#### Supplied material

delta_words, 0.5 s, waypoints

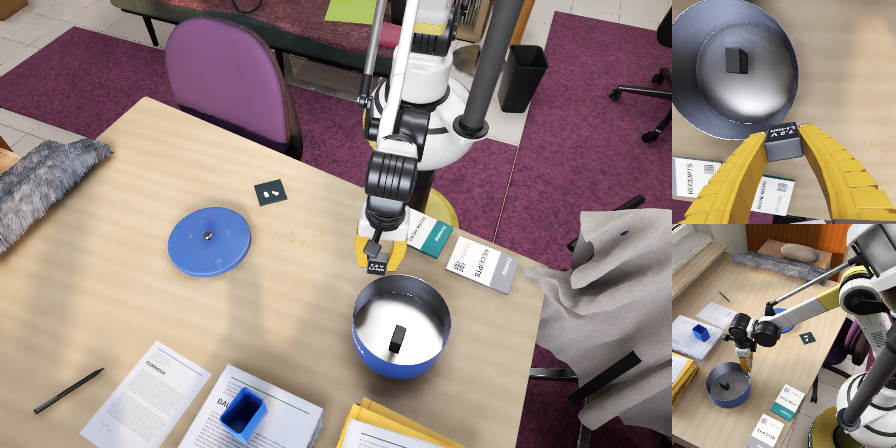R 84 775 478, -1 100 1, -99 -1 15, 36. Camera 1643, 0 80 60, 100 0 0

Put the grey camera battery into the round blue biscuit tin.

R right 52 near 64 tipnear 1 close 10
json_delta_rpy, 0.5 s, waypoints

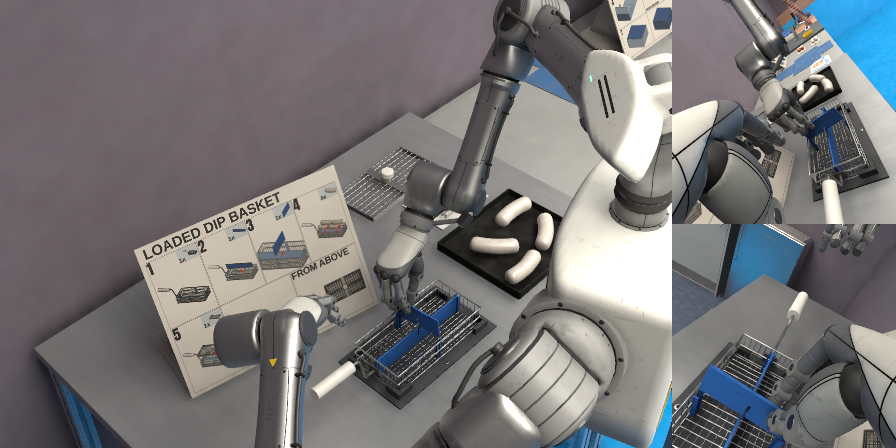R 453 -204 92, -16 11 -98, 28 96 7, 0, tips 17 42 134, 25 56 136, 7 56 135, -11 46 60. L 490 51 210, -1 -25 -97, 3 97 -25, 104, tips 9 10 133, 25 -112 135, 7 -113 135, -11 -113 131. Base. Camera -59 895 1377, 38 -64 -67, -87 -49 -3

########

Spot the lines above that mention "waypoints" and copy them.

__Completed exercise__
delta_words, 0.5 s, waypoints
json_delta_rpy, 0.5 s, waypoints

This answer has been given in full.